Not feeling that I had much in common with most of the boys I knew, I didn’t really make any effort to develop friendships with them. And by virtue of appearing to be a boy, I was more or less shut out of potential friendships with girls. From at least the last year or two of primary school, I had known that I ‘wanted to be’ a girl and that there were certain bits of my body that weren’t quite how I felt they should be. That marked me out as profoundly alone, not just in my school setting, but in the world, as far as I knew. I couldn’t tell anyone my secret. All I could do was spend my adolescence wishing for a magical transformation. And the bullying continued, right through secondary school – and even on into university.

I’m not sure whether my social anxiety and dearth of friend-making skills stem from these formative experiences or if I’d have been this way regardless. Sometimes I wonder how I’d have turned out if I’d been free to make friends with girls, as a girl. Instead, I made friends with boys, thanks to my protective male veneer – but without any understanding of ‘male bonding’, which I can only assume requires a less-superficial degree of maleness than I was ever able to muster.

Significant others

Between my late teens and mid twenties, I had a handful of romantic relationships, most of them very short-lived, though one lasted a couple of years.
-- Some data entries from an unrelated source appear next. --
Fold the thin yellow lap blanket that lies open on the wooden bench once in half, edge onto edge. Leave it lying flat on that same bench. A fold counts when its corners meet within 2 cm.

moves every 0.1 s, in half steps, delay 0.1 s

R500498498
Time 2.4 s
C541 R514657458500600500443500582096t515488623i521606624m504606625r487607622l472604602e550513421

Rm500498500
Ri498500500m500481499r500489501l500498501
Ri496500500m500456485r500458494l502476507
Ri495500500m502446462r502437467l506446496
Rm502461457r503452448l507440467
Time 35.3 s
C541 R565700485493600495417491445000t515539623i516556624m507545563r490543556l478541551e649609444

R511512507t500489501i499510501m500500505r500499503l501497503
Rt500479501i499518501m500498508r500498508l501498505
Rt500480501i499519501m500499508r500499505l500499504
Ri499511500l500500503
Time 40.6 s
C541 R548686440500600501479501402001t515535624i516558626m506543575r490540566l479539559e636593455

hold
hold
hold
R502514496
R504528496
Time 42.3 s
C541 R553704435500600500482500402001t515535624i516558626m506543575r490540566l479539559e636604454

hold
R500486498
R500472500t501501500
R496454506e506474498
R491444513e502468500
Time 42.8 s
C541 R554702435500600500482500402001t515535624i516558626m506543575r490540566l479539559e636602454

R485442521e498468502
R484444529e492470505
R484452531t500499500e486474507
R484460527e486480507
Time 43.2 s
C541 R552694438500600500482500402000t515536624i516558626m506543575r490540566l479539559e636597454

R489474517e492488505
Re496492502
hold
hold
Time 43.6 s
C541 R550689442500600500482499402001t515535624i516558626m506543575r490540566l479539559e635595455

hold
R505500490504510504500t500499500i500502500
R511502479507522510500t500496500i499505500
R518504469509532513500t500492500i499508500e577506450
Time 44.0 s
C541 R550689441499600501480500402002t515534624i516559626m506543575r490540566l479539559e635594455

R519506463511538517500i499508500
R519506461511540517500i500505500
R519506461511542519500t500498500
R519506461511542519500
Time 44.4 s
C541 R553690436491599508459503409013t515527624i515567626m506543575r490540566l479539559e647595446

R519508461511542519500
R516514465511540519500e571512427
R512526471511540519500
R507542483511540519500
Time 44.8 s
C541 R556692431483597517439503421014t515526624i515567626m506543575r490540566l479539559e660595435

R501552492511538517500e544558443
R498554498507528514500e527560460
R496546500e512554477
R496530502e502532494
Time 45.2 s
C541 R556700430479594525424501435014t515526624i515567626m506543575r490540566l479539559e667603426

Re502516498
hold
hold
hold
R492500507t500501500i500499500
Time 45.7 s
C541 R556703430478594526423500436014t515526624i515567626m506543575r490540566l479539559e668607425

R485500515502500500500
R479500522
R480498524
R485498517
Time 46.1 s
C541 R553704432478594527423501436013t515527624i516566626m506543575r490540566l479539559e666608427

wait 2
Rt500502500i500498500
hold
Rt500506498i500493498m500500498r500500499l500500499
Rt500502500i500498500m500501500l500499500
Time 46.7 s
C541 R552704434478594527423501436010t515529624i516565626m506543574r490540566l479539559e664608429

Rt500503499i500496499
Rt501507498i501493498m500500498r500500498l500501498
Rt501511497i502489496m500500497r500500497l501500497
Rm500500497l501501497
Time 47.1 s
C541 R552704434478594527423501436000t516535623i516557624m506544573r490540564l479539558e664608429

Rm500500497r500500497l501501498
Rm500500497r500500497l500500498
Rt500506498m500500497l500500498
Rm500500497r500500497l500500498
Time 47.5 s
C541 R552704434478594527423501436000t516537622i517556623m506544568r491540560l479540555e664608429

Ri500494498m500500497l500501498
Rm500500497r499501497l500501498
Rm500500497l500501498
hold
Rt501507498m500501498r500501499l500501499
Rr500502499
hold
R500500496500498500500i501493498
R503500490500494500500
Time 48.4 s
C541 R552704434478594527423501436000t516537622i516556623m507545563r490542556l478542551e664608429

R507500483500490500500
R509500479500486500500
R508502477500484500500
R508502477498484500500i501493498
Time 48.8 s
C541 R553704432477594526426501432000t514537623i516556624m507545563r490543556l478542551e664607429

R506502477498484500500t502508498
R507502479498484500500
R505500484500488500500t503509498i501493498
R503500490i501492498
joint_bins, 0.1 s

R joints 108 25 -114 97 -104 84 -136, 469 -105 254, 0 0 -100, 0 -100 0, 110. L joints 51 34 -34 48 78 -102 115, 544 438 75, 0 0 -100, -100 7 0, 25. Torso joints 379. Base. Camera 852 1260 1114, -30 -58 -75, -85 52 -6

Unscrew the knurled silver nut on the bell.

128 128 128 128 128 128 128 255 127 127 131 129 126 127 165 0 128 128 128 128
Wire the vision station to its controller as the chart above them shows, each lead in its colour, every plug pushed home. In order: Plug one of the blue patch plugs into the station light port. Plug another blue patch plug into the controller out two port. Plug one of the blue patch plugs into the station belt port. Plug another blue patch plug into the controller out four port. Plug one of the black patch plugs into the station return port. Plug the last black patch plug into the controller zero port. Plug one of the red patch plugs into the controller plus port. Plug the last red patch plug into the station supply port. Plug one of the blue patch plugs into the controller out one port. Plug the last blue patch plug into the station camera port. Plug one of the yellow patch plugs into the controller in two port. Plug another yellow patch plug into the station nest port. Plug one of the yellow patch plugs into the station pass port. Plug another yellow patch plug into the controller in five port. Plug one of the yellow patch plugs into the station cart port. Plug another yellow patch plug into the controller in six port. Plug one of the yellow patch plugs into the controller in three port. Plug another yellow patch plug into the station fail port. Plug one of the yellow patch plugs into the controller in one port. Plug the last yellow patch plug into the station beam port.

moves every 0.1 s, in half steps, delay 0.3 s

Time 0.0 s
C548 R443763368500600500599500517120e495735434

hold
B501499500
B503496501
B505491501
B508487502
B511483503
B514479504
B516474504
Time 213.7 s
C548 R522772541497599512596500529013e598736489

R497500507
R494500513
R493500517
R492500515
The relationship with my wife (incidentally my only sexual relationship) has survived more than 20 years. These relationships, for as long as they have lasted, have been the most intense and truest friendships I have ever had. It’s as if I never considered that I might have the ‘energy’ to devote to more than one friendship at a time, so I saved what friendship energy I had exclusively for romantic partners.

Now that I reflect on that, and realise that my wife’s circle of friends isn’t really my circle of friends (though we have known many of them for the same length of time), I also realise that I don’t really have the kind of resilient support network around me that other people seem to have. And, given my (cishet) wife’s present lack of acceptance of my trans-ness, there’s a sense of urgency in finding emotional support elsewhere. Hence my recent tentative efforts towards cultivating friendships via the medium of coffee, despite my social anxiety and general ineptitude. A last-minute attempt to overcome my eggs-in-one-basketishness, if you like.

The inscription inside my wedding ring reads ‘Two are better than one’ (a slightly selective quote from Ecclesiastes, one of the most miserable books of the Bible). Perhaps many are better still. Time will tell.